I'm wondering if some of the businesses that aren't measuring social might need some help measuring their traditional communications initiatives, and not just in terms of eyeball metrics. My guess is that the issue isn't isolated to social, even though that's where this survey focused.
That you can't do something in some way in social media. Some way is never the right way! In some of these cases a company needed someone in social media and I see the PR companies as the worst offenders poised as experts when they should be one of the best examples. They don't have the experience and targeted follower base needed which can't be simulated. They don't have the understanding since it's not the same as the PR in the textbook. They like many companies aren't looking in the right place for the right person. They don't realize that in the front lines it needs to be the person with the right temperament, intellect, with a burning desire to work in that capacity. It's interesting that many times it's a well educated person who can't go to a party without talking stiff and formally. It's a different world where relevancy, transparency, authenticity, and sharing and caring matter more than the traditional. It's not the people coming to the company that make the difference it's the people coming to check out the company or their social media representative. It's that person capturing their attention, cultivating their interest, consuming their desire, and closing their action.

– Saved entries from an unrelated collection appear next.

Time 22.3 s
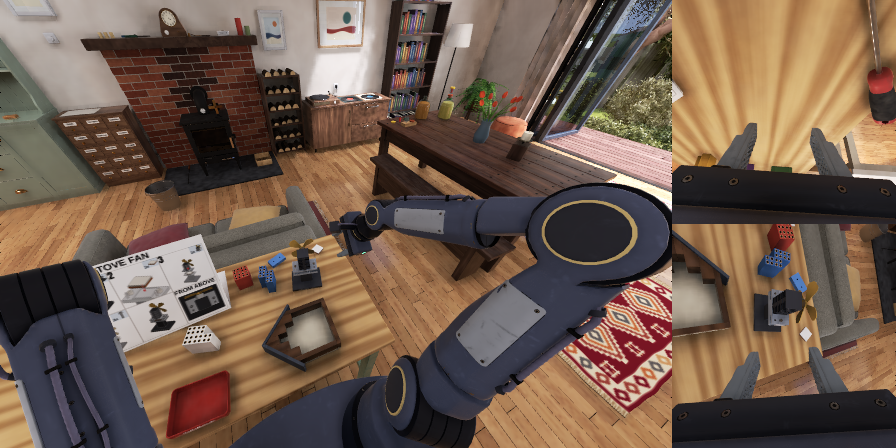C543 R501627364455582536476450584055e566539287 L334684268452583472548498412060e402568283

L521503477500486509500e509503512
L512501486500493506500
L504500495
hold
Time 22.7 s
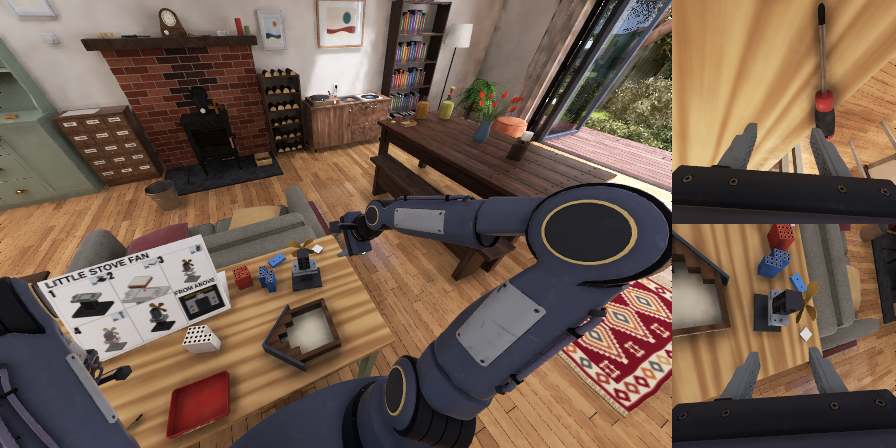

This generally can't be done by the favorite of the office who has been spending years climbing the corporate ladder since everyone knows their views, many times they are self centered, egotistical, and from their point of view the company owes them anyways. The truth is it may be that nice pleasant receptionist that would better serve the company than the person clawing at the ladder. The one exception to look for in your company would be the wonderful pleasant person that you couldn't promote since they wouldn't get their hands dirty. This is the one who is naturally transparent, honest, has the authenticity, caring and sharing and is there with you now.
With all that said let me move to the point. The surveys are generally put out with a slant, though most of it is awesome and it gives us great things to analyze, discuss, and ponder. The thing that's not to be missed is that part of social media is no social media. There are components that need to be utilized to optimize the use of social media. Yes it can be measurable, quantifiable, and verifiable. It isn't learned from one or 100 blog posts it's a process of setting up processes utilizing tools that are out there as well as ingenuity and thinking outside of the box. One size doesn't fit all.
One tip is that in all of the social media platforms that a company is utilizing need to have each of the contacts from the individual platforms put in a spreadsheet or database. It needs to be updated as the size of the audience increases. It can be handy to make notes on the types of topics or products that people relate to. ... Enough for now it's not a blog post.
My Two Cents
@JRStratford on Twitter
What economical option's are available to measure ROI?
Marketing professionals need to get more realistic that the world can't always immediately revolve around them. We are in a recession. Companies have a multitude of challenges.
I thought social media was about conversations, not marketing campaigns.